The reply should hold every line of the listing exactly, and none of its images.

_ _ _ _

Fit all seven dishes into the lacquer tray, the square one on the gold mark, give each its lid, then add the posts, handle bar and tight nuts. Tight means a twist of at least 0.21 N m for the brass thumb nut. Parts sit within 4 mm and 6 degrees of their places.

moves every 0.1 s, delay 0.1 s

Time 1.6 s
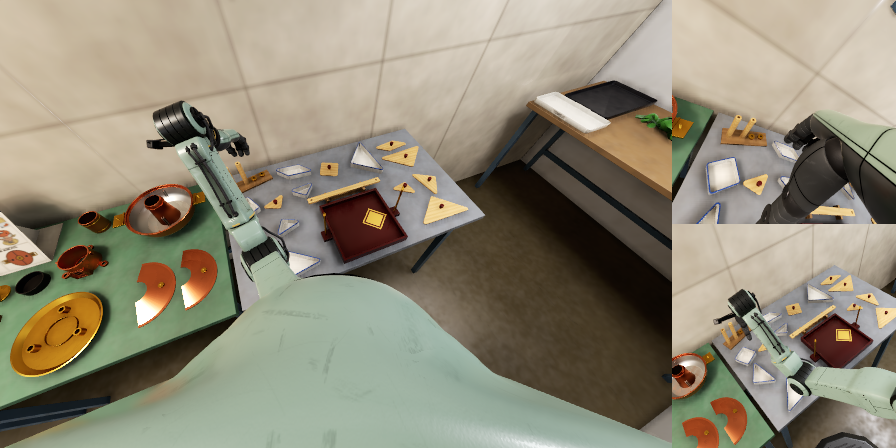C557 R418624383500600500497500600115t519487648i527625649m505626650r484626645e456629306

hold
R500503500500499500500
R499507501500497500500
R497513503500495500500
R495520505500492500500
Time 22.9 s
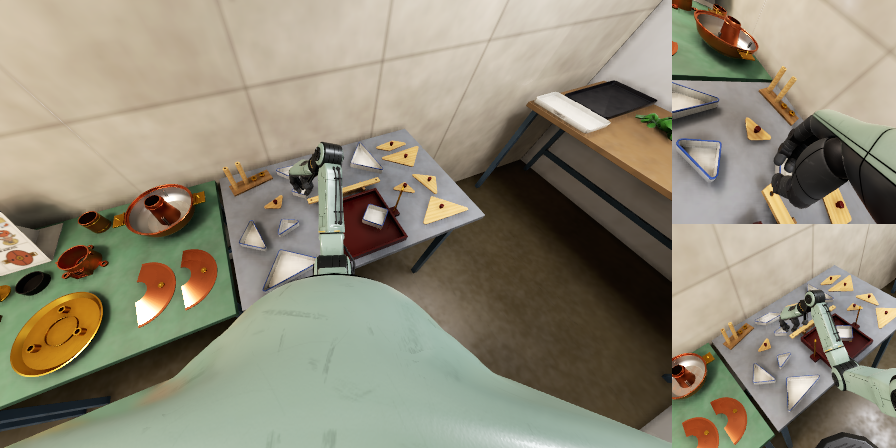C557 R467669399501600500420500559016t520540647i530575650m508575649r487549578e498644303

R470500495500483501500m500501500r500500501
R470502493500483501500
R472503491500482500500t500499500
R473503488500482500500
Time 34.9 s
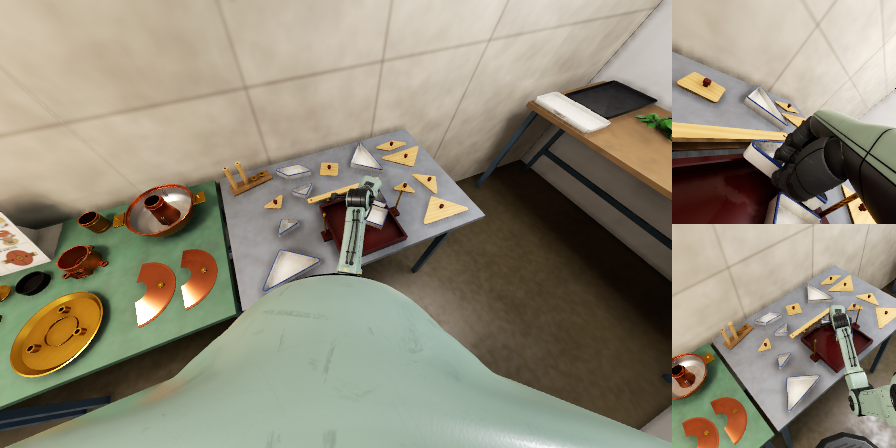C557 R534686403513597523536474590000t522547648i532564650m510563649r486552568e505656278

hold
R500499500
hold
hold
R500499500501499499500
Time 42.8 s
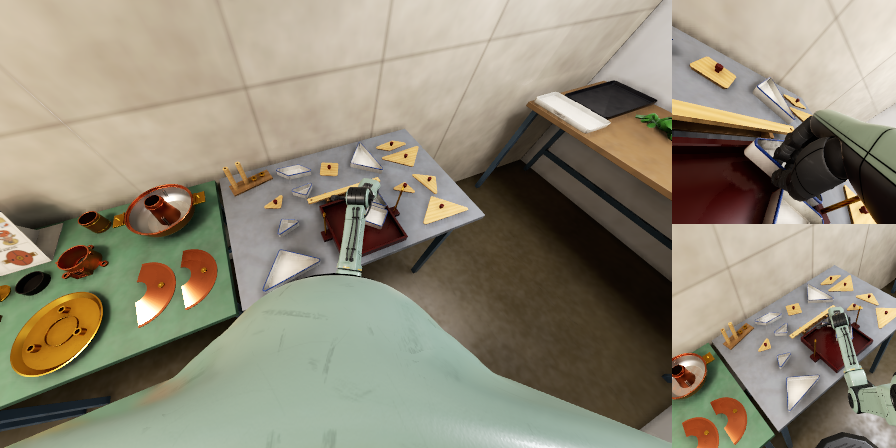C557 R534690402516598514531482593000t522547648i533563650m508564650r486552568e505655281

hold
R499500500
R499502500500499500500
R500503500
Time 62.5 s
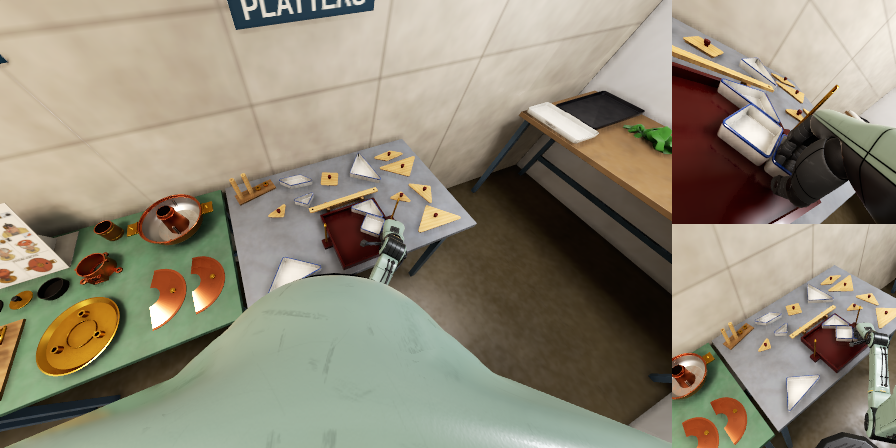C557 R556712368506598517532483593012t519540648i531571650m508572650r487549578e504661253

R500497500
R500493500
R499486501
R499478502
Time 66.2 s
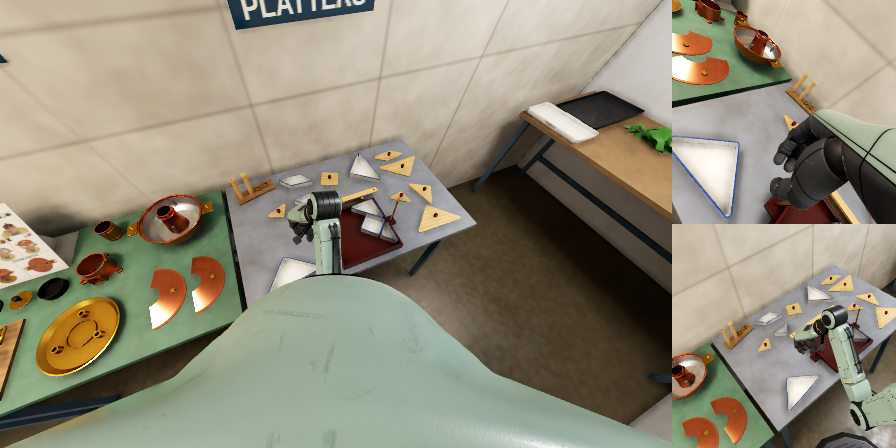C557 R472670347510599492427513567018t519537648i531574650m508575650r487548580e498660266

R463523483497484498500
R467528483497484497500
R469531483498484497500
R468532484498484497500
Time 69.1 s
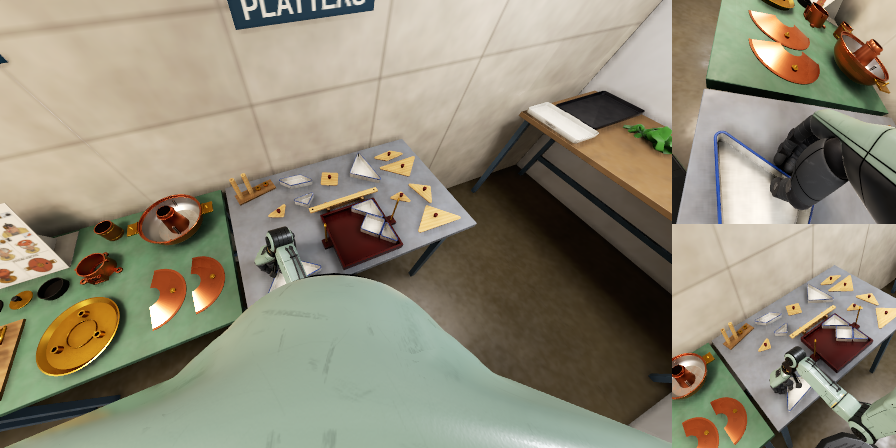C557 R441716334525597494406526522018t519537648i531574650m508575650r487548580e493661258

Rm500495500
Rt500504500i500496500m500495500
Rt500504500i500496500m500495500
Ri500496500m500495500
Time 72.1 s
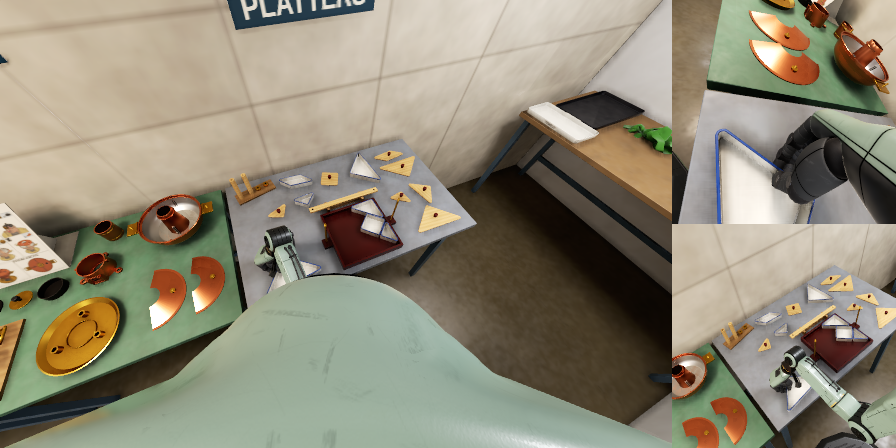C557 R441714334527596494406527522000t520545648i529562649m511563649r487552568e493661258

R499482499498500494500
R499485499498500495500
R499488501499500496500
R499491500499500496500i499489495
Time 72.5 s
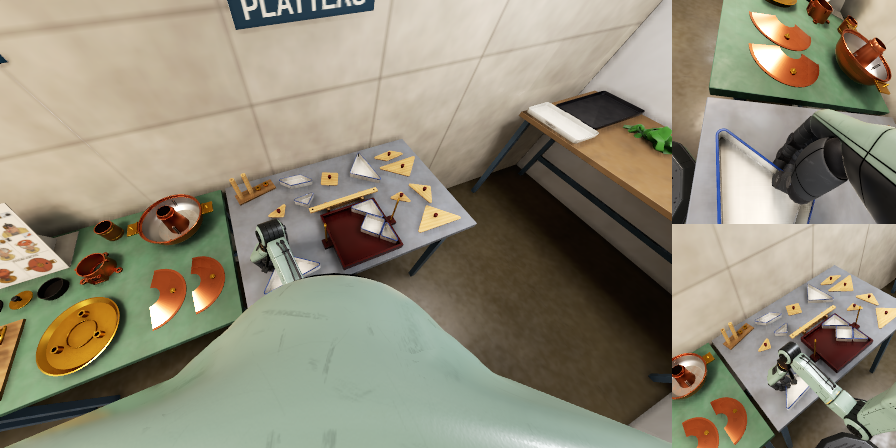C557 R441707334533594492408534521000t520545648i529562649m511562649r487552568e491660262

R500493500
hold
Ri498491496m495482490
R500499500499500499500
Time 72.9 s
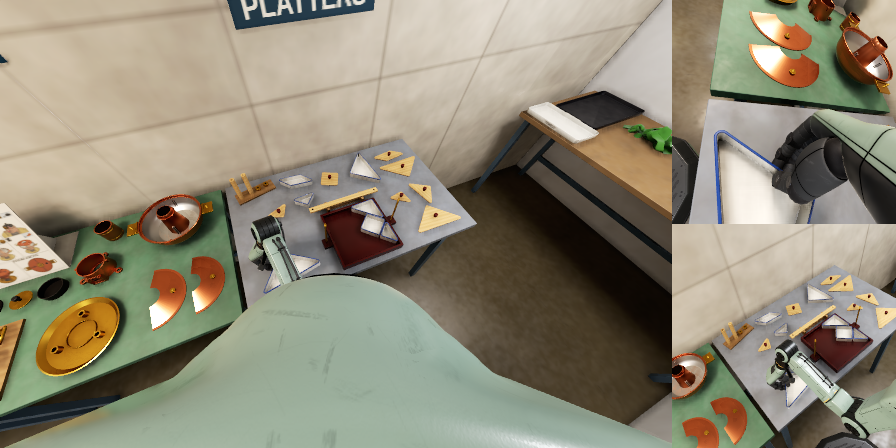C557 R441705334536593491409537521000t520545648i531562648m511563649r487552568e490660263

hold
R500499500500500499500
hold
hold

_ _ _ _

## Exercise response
Fit all seven dishes into the lacquer tray, the square one on the gold mark, give each its lid, then add the posts, handle bar and tight nuts. Tight means a twist of at least 0.21 N m for the brass thumb nut. Parts sit within 4 mm and 6 degrees of their places.

moves every 0.1 s, delay 0.1 s

Time 1.6 s
C557 R418624383500600500497500600115t519487648i527625649m505626650r484626645e456629306

hold
R500503500500499500500
R499507501500497500500
R497513503500495500500
R495520505500492500500
Time 22.9 s
C557 R467669399501600500420500559016t520540647i530575650m508575649r487549578e498644303

R470500495500483501500m500501500r500500501
R470502493500483501500
R472503491500482500500t500499500
R473503488500482500500
Time 34.9 s
C557 R534686403513597523536474590000t522547648i532564650m510563649r486552568e505656278

hold
R500499500
hold
hold
R500499500501499499500
Time 42.8 s
C557 R534690402516598514531482593000t522547648i533563650m508564650r486552568e505655281

hold
R499500500
R499502500500499500500
R500503500
Time 62.5 s
C557 R556712368506598517532483593012t519540648i531571650m508572650r487549578e504661253

R500497500
R500493500
R499486501
R499478502
Time 66.2 s
C557 R472670347510599492427513567018t519537648i531574650m508575650r487548580e498660266

R463523483497484498500
R467528483497484497500
R469531483498484497500
R468532484498484497500
Time 69.1 s
C557 R441716334525597494406526522018t519537648i531574650m508575650r487548580e493661258

Rm500495500
Rt500504500i500496500m500495500
Rt500504500i500496500m500495500
Ri500496500m500495500
Time 72.1 s
C557 R441714334527596494406527522000t520545648i529562649m511563649r487552568e493661258

R499482499498500494500
R499485499498500495500
R499488501499500496500
R499491500499500496500i499489495
Time 72.5 s
C557 R441707334533594492408534521000t520545648i529562649m511562649r487552568e491660262

R500493500
hold
Ri498491496m495482490
R500499500499500499500
Time 72.9 s
C557 R441705334536593491409537521000t520545648i531562648m511563649r487552568e490660263

hold
R500499500500500499500
hold
hold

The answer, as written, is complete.